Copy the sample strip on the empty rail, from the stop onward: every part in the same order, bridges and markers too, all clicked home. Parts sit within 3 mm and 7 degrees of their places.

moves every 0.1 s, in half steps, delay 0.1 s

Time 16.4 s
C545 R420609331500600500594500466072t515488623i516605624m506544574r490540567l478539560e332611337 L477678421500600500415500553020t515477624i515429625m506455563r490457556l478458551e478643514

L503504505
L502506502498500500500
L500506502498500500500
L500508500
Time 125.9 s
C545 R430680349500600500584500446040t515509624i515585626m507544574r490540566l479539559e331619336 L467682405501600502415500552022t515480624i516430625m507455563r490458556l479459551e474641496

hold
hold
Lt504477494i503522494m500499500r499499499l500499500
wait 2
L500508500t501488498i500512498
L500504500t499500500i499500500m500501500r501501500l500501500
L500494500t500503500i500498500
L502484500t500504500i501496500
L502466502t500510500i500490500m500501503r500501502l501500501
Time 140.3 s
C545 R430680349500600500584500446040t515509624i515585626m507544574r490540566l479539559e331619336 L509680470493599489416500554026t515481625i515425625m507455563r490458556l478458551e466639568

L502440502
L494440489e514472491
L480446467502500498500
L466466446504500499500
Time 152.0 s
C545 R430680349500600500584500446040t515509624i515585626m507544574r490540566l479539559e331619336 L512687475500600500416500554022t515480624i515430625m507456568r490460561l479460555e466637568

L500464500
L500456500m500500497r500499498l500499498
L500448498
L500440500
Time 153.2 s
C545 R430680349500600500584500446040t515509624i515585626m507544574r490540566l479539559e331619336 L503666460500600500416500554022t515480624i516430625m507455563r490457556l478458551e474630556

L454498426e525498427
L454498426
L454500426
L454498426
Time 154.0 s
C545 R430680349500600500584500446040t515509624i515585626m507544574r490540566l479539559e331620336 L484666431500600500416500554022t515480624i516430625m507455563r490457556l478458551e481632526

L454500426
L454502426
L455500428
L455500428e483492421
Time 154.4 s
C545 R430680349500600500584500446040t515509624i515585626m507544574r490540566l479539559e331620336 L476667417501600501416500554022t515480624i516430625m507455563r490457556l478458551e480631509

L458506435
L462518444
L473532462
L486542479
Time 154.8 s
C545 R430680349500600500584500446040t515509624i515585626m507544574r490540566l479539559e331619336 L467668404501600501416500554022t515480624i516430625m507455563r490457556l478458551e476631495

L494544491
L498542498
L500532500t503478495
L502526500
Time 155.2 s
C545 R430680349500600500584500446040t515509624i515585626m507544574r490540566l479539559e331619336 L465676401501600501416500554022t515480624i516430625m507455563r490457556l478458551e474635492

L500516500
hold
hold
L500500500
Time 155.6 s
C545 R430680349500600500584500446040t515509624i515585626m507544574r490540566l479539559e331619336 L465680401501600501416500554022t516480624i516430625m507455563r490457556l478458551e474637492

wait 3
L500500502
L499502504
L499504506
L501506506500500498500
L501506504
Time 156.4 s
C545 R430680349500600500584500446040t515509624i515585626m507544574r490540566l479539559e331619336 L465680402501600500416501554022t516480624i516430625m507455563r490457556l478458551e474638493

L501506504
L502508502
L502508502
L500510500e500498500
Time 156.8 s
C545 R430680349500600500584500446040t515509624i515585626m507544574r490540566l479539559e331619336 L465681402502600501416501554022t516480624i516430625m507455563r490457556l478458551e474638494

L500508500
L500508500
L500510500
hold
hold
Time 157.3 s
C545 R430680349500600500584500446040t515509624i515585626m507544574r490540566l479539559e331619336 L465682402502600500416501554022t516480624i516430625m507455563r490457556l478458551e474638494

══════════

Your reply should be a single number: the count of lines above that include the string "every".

2